Figure 4A — Cis correlation density

Figure 4A. Density of nearest-gene Pearson correlations among lncRNAs classified as cis (threshold lines at r = ±0.6), colored by species.

Figure 4B — Cis correlation by genomic class

fig4_cis_cor_facet <- lnc_cis_only %>%
  ggplot(aes(x = nearest_gene_cor, fill = species)) +
  geom_density(alpha = 0.4) +
  geom_vline(xintercept = c(-0.6, 0.6),
             linetype = "dashed", linewidth = 0.4) +
  facet_wrap(~ genomic_class, nrow = 2) +
  labs(
    x = "Pearson correlation with nearest gene",
    y = "Density",
    fill = "Species"
  ) +
  scale_fill_brewer(palette = "Dark2") +
  theme_classic(base_size = 12) +
  theme(
    strip.background = element_rect(fill = "grey90", color = NA),
    strip.text = element_text(face = "bold")
  )

fig4_cis_cor_facet
# ggsave("fig4_cis_correlation_by_class.png", fig4_cis_cor_facet, width = 8, height = 6, dpi = 300)

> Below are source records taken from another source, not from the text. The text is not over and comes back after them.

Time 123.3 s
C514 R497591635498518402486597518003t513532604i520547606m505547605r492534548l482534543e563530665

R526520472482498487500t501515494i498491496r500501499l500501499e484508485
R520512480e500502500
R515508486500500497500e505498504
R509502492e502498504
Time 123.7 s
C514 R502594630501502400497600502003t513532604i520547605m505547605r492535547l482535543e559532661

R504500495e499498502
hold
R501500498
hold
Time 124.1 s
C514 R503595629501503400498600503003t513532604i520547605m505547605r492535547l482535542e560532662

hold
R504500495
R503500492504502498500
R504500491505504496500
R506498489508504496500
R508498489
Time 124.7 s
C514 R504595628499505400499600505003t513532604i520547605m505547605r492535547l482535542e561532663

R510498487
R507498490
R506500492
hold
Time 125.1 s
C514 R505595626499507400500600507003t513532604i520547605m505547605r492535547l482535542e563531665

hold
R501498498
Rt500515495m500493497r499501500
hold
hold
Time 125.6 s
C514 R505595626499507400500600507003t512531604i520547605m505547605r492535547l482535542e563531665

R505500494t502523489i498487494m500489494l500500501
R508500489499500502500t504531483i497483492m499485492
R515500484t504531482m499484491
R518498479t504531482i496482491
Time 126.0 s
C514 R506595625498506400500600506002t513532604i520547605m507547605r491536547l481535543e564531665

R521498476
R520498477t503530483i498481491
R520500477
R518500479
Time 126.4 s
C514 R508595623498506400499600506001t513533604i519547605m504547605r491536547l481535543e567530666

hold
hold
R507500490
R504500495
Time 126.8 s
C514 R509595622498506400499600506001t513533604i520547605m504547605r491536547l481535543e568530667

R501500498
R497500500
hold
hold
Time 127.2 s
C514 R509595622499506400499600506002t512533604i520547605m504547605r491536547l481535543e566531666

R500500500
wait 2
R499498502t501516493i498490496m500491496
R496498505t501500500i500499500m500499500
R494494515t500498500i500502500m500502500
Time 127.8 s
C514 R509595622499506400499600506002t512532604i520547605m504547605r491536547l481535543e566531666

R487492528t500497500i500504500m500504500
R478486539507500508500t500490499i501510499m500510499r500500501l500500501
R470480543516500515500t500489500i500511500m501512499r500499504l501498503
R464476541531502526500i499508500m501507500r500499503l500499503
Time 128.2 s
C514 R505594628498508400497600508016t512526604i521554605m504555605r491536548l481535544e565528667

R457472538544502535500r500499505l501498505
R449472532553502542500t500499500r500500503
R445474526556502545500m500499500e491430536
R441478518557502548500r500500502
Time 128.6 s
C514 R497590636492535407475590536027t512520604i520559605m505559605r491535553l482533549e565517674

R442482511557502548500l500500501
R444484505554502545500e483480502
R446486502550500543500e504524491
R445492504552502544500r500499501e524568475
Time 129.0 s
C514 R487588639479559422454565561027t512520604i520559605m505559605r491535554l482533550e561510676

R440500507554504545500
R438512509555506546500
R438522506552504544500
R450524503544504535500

Figure 4B — Cis correlation by genomic class

Figure 4B. Density of nearest-gene Pearson correlations among cis lncRNAs, faceted by genomic class and colored by species.


12) Summary tables

Table 1 — Genomic class counts + proportions

table_genomic_class <- lnc_tier1 %>%
  count(species, genomic_class, name = "n_lnc") %>%
  group_by(species) %>%
  mutate(
    total_lnc = sum(n_lnc),
    prop = n_lnc / total_lnc
  ) %>%
  ungroup()

table_genomic_class
species genomic_class n_lnc total_lnc prop
Apul intergenic 26249 33010 0.79518328
Apul intronic 2404 33010 0.07282642
Apul antisense_exonic 2130 33010 0.06452590
Apul sense_exonic 2227 33010 0.06746440
Peve intergenic 15259 20095 0.75934312
Peve intronic 1420 20095 0.07066434
Peve antisense_exonic 1936 20095 0.09634237
Peve sense_exonic 1480 20095 0.07365016
Ptuh intergenic 13552 17260 0.78516802
Ptuh intronic 848 17260 0.04913094
Ptuh antisense_exonic 1355 17260 0.07850521
Ptuh sense_exonic 1505 17260 0.08719583

Table 2 — Cis vs non-cis within each genomic class

table_cis <- lnc_tier1 %>%
  count(species, genomic_class, cis_trans_class, name = "n_lnc") %>%
  group_by(species, genomic_class) %>%
  mutate(
    total_in_class = sum(n_lnc),
    prop_in_class = n_lnc / total_in_class
  ) %>%
  ungroup()

table_cis
species genomic_class cis_trans_class n_lnc total_in_class prop_in_class
Apul intergenic cis 6233 26249 0.23745666501581011
Apul intergenic non_cis_or_unknown 20016 26249 0.7625433349841899
Apul intronic cis 803 2404 0.334026622296173
Apul intronic non_cis_or_unknown 1601 2404 0.6659733777038269
Apul antisense_exonic cis 1434 2130 0.6732394366197183
Apul antisense_exonic non_cis_or_unknown 696 2130 0.3267605633802817
Apul sense_exonic cis 1392 2227 0.6250561293219578
Apul sense_exonic non_cis_or_unknown 835 2227 0.3749438706780422
Peve intergenic cis 5756 15259 0.3772200013107019
Peve intergenic non_cis_or_unknown 9503 15259 0.6227799986892981
Peve intronic cis 682 1420 0.4802816901408451
Peve intronic non_cis_or_unknown 738 1420 0.5197183098591549
Peve antisense_exonic cis 1648 1936 0.8512396694214877
Peve antisense_exonic non_cis_or_unknown 288 1936 0.1487603305785124
Peve sense_exonic cis 1166 1480 0.7878378378378378
Peve sense_exonic non_cis_or_unknown 314 1480 0.21216216216216216
Ptuh intergenic cis 3141 13552 0.23177390791027155
Ptuh intergenic non_cis_or_unknown 10411 13552 0.7682260920897285
Ptuh intronic cis 277 848 0.3266509433962264
Ptuh intronic non_cis_or_unknown 571 848 0.6733490566037735
Ptuh antisense_exonic cis 887 1355 0.6546125461254613
Ptuh antisense_exonic non_cis_or_unknown 468 1355 0.34538745387453873
Ptuh sense_exonic cis 761 1505 0.5056478405315614
Ptuh sense_exonic non_cis_or_unknown 744 1505 0.4943521594684385

Notes / gotchas

  • Sample name harmonization is doing a lot of work here (especially for lncRNA matrices with embedded metadata in column names). If any species fails with “Too few overlapping samples…”, print colnames(lnc_data) and colnames(gene_data) immediately after cleaning and compare.
  • Intronic calling is conservative: it requires the lncRNA interval to be fully contained in a gene body (-f 1.0) and on the same strand (-s).
  • cis calling is also conservative: proximity and correlation are required.